Biometria comportamentale: si basa su azioni compiute dall’individuo, come la firma autografa
Questa tecnologia sta trasformando la sicurezza dell’identificazione personale. Sebbene esista da decenni, solo di recente è entrata nella vita quotidiana, migliorando l’accesso a luoghi, servizi e dispositivi in settori come finanza, sanità, commercio, istruzione e telecomunicazioni. La diffusione capillare ha ridotto molte delle preoccupazioni iniziali legate alla privacy. I dati biometrici, grazie alla loro unicità e difficoltà di contraffazione, risultano semplici da usare e molto precisi.
Il riconoscimento biometrico è impiegato da organizzazioni pubbliche o private per autorizzare l’accesso a strutture, informazioni e servizi. I metodi di autenticazione si basano su tre principi: qualcosa che l’utente possiede, conosce o è.
Dispositivi come memory card (immagazzinano dati), smart card (immagazzinano e processano dati) e chiavette USB contengono una chiave di accesso che consente operazioni specifiche (es. carta Postamat). Tuttavia, poiché il sistema autentica l’oggetto e non il possessore, questi strumenti presentano rischi legati a possibilità di furto, prestito o clonazione.

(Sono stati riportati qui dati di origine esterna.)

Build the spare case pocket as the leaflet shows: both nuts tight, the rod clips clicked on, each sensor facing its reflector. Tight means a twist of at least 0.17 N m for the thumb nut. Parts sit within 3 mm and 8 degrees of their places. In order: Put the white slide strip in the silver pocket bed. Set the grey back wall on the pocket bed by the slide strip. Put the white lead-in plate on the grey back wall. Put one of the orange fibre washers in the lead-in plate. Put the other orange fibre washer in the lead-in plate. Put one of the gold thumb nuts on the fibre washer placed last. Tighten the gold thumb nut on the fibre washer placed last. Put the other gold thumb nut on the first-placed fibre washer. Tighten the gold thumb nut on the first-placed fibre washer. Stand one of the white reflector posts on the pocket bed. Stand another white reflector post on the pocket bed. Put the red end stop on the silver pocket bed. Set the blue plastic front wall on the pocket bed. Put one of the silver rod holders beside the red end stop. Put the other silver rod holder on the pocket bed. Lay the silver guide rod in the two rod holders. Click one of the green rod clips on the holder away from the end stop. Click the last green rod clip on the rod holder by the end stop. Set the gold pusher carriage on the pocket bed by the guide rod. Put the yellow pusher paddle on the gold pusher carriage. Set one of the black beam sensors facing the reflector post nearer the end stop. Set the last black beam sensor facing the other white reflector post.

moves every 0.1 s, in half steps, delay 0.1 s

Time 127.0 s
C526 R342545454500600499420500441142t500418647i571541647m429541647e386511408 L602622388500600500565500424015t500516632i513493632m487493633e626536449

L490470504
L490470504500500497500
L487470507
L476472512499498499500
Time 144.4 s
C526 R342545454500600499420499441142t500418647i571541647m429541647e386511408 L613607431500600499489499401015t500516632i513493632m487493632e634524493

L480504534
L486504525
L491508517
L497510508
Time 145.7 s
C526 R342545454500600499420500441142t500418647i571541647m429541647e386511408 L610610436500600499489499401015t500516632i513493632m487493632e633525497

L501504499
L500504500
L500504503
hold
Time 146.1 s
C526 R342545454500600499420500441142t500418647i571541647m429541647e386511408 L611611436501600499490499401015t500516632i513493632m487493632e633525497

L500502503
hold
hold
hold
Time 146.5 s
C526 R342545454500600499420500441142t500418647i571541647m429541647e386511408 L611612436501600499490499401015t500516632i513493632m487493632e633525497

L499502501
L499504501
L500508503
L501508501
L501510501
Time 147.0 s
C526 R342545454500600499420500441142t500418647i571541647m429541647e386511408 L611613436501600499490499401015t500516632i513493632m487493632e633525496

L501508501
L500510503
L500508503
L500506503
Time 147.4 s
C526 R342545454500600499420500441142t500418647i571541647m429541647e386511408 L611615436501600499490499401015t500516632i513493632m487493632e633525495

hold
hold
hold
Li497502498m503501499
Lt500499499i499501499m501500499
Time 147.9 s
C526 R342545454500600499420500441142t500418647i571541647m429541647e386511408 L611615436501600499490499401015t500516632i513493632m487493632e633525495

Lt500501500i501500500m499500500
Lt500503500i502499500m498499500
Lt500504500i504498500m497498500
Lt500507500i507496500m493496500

Password, PIN e risposte a domande preconfezionate sono facili da memorizzare, ma altrettanto facili da indovinare. Altri rischi, legati a password e PIN includono furto, spionaggio e attacchi hacker, oltre alla possibilità di poterle dimenticare.
Il riconoscimento tramite caratteristiche biometriche, come voce iride e impronte digitali, è una delle forme più antiche di identificazione. Elementi biometrici, spesso rappresentati anche nella cultura pop (Star Trek: The Next Generation), sfruttano l’unicità delle caratteristiche personali per l’autenticazione.
Le principali caratteristiche biometriche includono:
Tra i tipi di biometria troviamo: scrittura a mano, impronte vocali, riconoscimento facciale, impronte digitali e scansioni di retina e iride. Tecnologie come la biometria della firma analizzano parametri dinamici come la pressione e velocità di scrittura.
Alcuni metodi, come le impronte digitali, sono tradizionalmente più affidabili del riconoscimento facciale, ma i recenti progressi tecnologici stanno riducendo il divario. È importante notare che alcune tecnologie sono più invasive di altre, come lo è stato il movimento delle labbra, oggi obsoleto.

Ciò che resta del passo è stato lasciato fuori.